It starts in 'Dreams'

“Your father was a terrible driver,” my mother explains to me. “He’d end up on the left-hand side, the way the British drive, and if you said something he’d just huff about silly American rules-” “Well, this particular time they arrived in one piece, and they got out and stood at the railing to admire the view. And Barack, he was puffing away on this pipe that I’d given him for his birthday, pointing out all the sights with the stem, like a sea captain-” “Your father was really proud of this pipe,” my mother interrupts again. “He’d smoke it all night while he studied, and sometimes-”

“Look, Ann, do you want to tell the story or are you going to let me finish?” “Sorry, Dad. Go ahead.” “Anyway, this poor fella-he was another African student, wasn’t he? Fresh off the boat. This poor kid must’ve been impressed with the way Barack was holding forth with this pipe, ’cause he asked if he could give it a try. Your dad thought about it for a minute, and finally agreed, and as soon as the fella took his first puff, he started coughing up a fit. Coughed so hard that the pipe slipped out of his hand and dropped over the railing, a hundred feet down the face of the cliff.”

Gramps stops to take another nip from his flask before continuing. “Well, now, your dad was gracious enough to wait until his friend stopped coughing before he told him to climb over the railing and bring the pipe back. The man took one peek down this ninety-degree incline and told Barack that he’d buy him a replacement-” “Quite sensibly,” Toot says from the kitchen. (We call my grandmother Tutu, Toot for short; it means “grandparent” in Hawaiian, for she decided on the day I was born that she was still too young to be called Granny.) Gramps scowls but decides to ignore her. “-but Barack was adamant about getting his pipe back, because it was a gift and couldn’t be replaced. So the fella took another look, and shook his head again, and that’s when your dad picked him clear off the ground and started dangling him over the railing!”

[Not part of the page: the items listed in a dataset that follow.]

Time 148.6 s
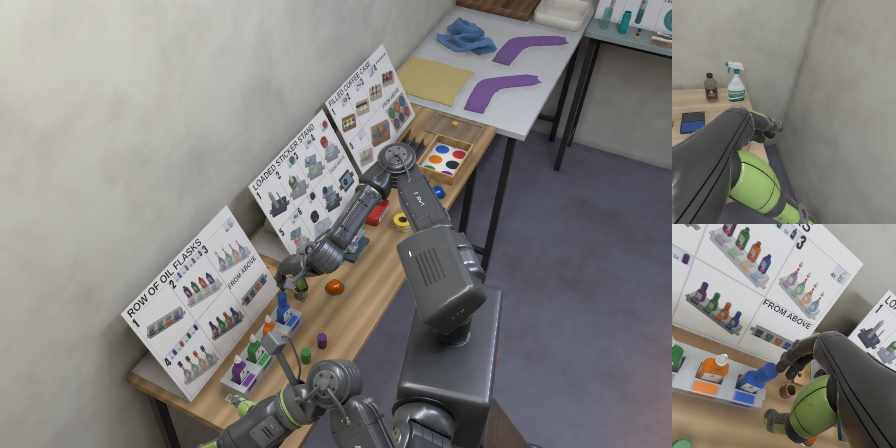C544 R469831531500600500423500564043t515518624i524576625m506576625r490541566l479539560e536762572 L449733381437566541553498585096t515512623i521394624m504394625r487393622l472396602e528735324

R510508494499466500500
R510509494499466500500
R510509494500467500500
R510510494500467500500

Gramps lets out a hoot and gives his knee a jovial slap. As he laughs, I imagine myself looking up at my father, dark against the brilliant sun, the transgressor’s arms flailing about as he’s held aloft. A fearsome vision of justice. “He wasn’t really holding him over the railing, Dad,” my mother says, looking to me with concern, but Gramps takes another sip of whiskey and plows forward. “At this point, other people were starting to stare, and your mother was begging Barack to stop. I guess Barack’s friend was just holding his breath and saying his prayers. Anyway, after a couple of minutes, your dad set the man back down on his feet, patted him on the back, and suggested, calm as you please, that they all go find themselves a beer. And don’t you know, that’s how your dad acted for the rest of the tour-like nothing happened. Of course, your mother was still pretty upset when they got home. In fact, she was barely talking to your dad. Barack wasn’t helping matters any, either, ’cause when your mother tried to tell us what had happened he just shook his head and started to laugh. ‘Relax, Anna,’ he said to her-your dad had this deep baritone, see, and this British accent.” My grandfather tucks his chin into his neck at this point, to capture the full effect. “ ‘Relax, Anna,’ he said. ‘I only wanted to teach the chap a lesson about the proper care of other people’s property!’ ”

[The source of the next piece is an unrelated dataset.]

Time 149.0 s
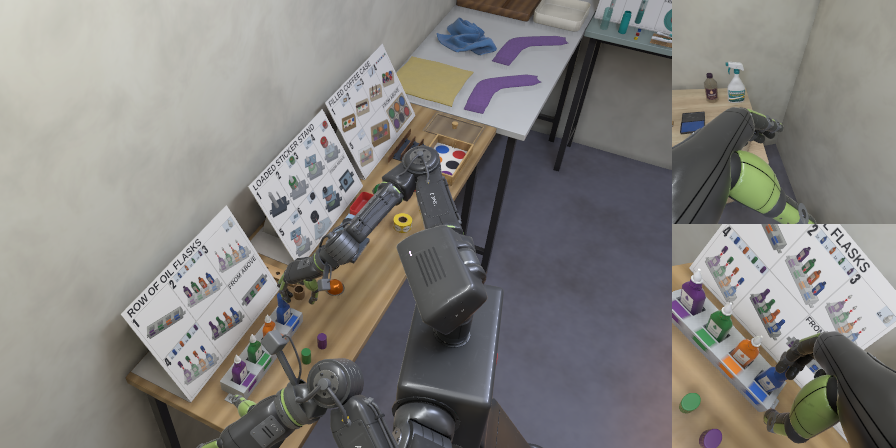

Gramps would start to laugh again until he started to cough, and Toot would mutter under her breath that she supposed it was a good thing that my father had realized that dropping the pipe had just been an accident because who knows what might have happened otherwise, and my mother would roll her eyes at me and say they were exaggerating. “Your father can be a bit domineering,” my mother would admit with a hint of a smile. “But it’s just that he is basically a very honest person. That makes him uncompromising sometimes.”

Does anyone really believe that story was worth telling, or is it a contrivance to hang the names ANN and ANNA on Stanley Ann Dunham, and TOOT on Madelyn Dunham?

---------------

Might it have something to do with this comment from a relative of the Kenya family?

"...According to the family, Obama's father travelled to America to study at the University of Hawaii in 1959. While there, he worked for an oil company and married his second wife, a white woman, named Anna Toot, and their union produced Barack Obama Jr.

Obama's book says Obama Snr left his family in Hawaii after winning a scholarship to study in Harvard when his son was two years old.

The marriage later broke up after Anna's father opposed it, according to Mama Sarah.

"Anna's father was furious about the marriage and threatened to have Obama Snr expelled from the university. Our son sent us letters, pleading that we intervene to save the marriage," remembers Sarah.

-----

Remove the 1959 and Hawaii, and there you have it. He left for Harvard when the child he had with ANNA was two years old, and Stanley Ann Dunham and zero never came into the story. Who was the father who threatened to have him expelled? THE FATHER OF ANNA.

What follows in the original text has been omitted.